Compilation album by The Residents
- Released: December 15, 1999
- Recorded: 1972–1999
- Genres: Avant-garde; experimental rock;
- Label: Ralph America
- Producer: The Cryptic Corporation

The Residents chronology
| Wormwood Live (1999) | Refused (1999) | Icky Flix (2001) |

= Refused (album) =

Refused, also known as Santa Dog '99, is an album released on CD by the Residents in 1999 to celebrate the end of the millennium. It collects the 1972 Santa Dog EP as well as every rerecording of the title track (also known as "Fire") that had been made up to that point, as well as new recordings made especially for the album.

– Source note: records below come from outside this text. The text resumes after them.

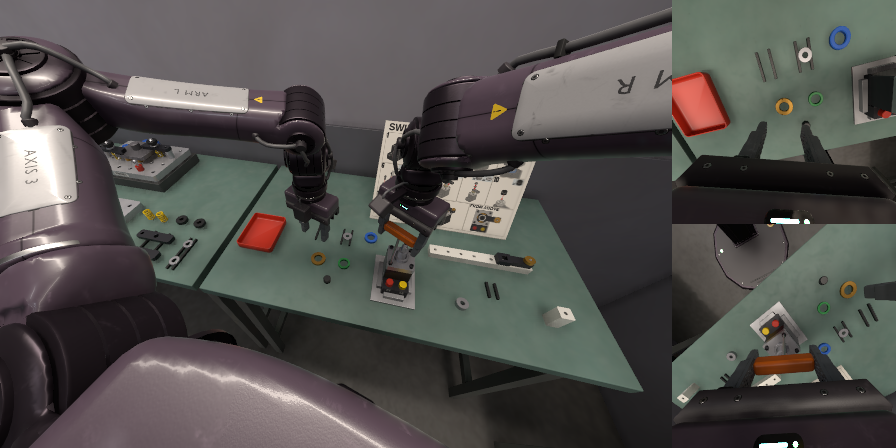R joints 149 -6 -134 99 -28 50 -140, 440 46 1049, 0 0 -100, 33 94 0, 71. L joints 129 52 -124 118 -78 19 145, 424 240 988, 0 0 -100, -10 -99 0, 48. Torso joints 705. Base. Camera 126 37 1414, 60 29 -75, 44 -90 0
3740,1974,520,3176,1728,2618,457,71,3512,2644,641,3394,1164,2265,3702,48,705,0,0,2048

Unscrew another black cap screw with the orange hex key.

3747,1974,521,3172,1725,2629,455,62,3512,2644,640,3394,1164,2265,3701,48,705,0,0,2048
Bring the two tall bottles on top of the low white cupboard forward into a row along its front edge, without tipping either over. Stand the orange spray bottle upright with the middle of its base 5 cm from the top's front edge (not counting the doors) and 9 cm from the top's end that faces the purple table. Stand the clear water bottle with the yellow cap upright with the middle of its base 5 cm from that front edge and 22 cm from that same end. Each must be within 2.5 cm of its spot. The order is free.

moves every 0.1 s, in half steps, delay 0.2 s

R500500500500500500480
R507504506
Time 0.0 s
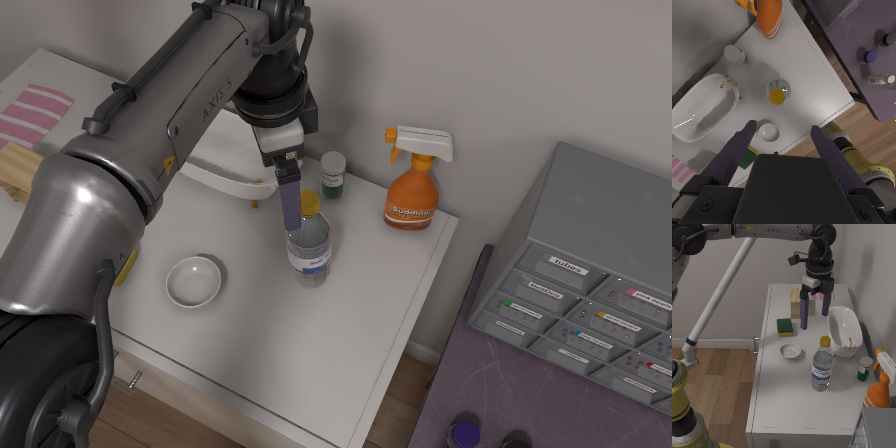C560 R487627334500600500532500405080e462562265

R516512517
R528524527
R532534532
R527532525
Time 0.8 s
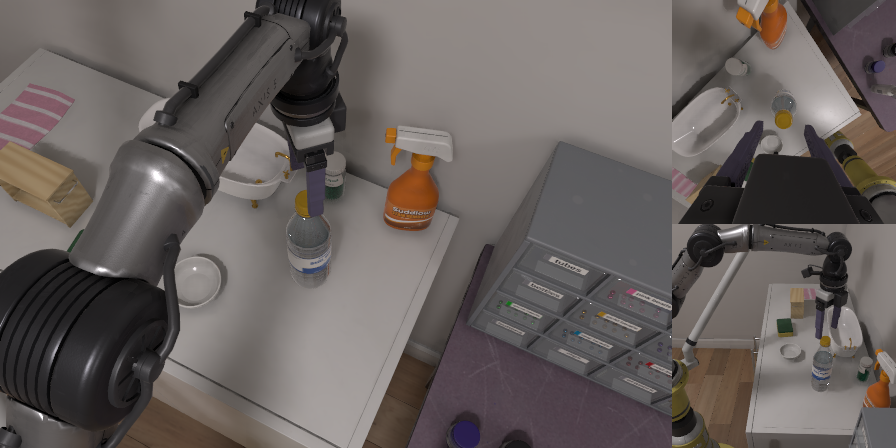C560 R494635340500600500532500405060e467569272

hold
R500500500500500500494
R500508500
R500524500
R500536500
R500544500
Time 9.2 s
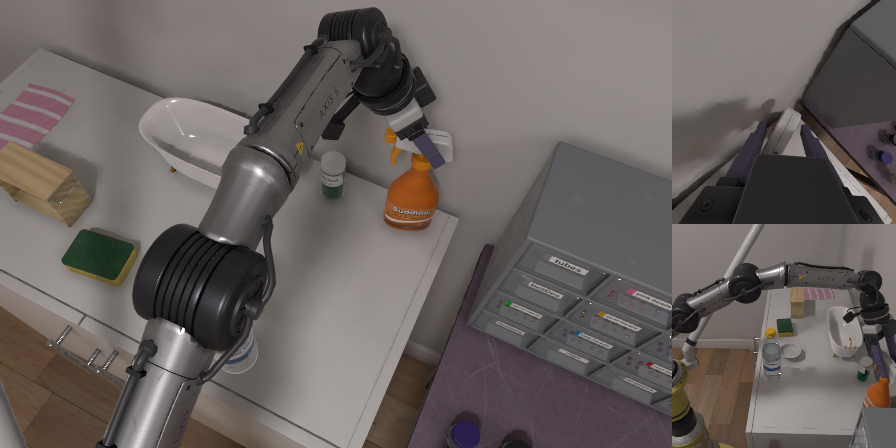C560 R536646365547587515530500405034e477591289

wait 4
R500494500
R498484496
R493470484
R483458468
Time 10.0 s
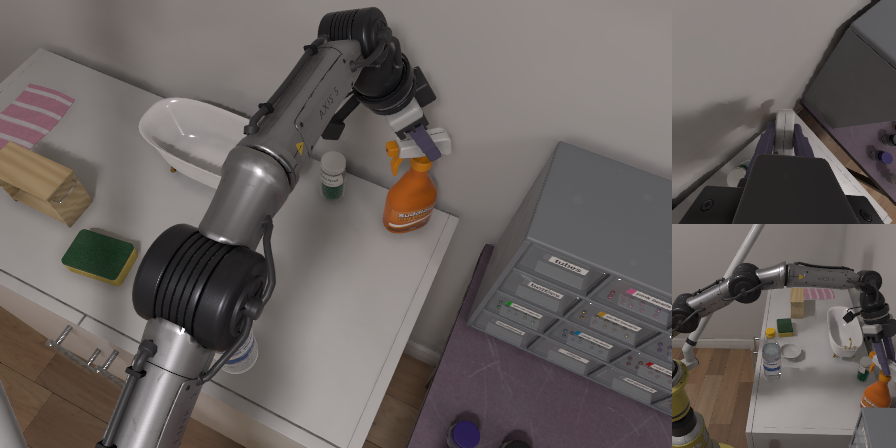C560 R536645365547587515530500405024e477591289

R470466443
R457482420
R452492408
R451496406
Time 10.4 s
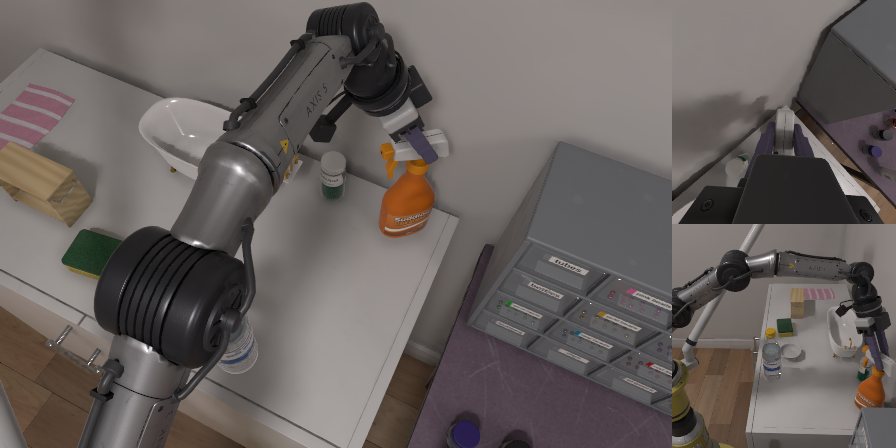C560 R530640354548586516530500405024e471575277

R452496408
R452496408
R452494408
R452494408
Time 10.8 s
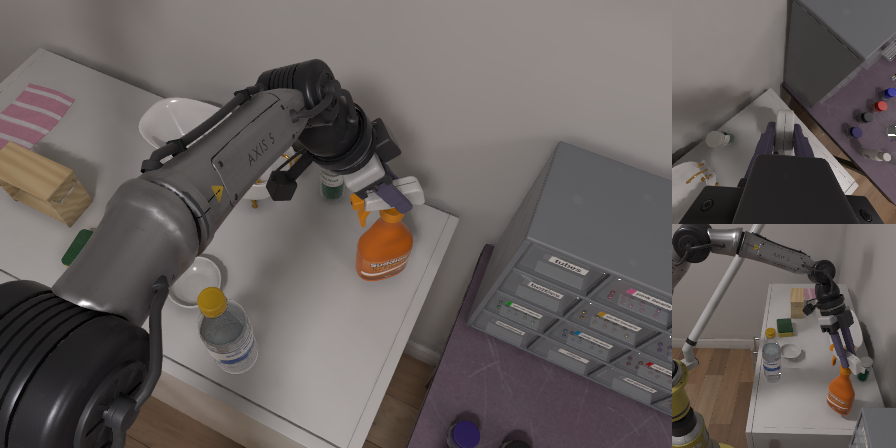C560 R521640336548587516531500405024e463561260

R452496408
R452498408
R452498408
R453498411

It was originally released by Ralph America in a limited run of 1333 copies (in reference to the Number of the Beast, given that 1999 minus 1333 equals 666).

The album cover shows Richard Nixon's refused copy of the original EP, which was mailed to him alongside other celebrities and close friends by the Residents.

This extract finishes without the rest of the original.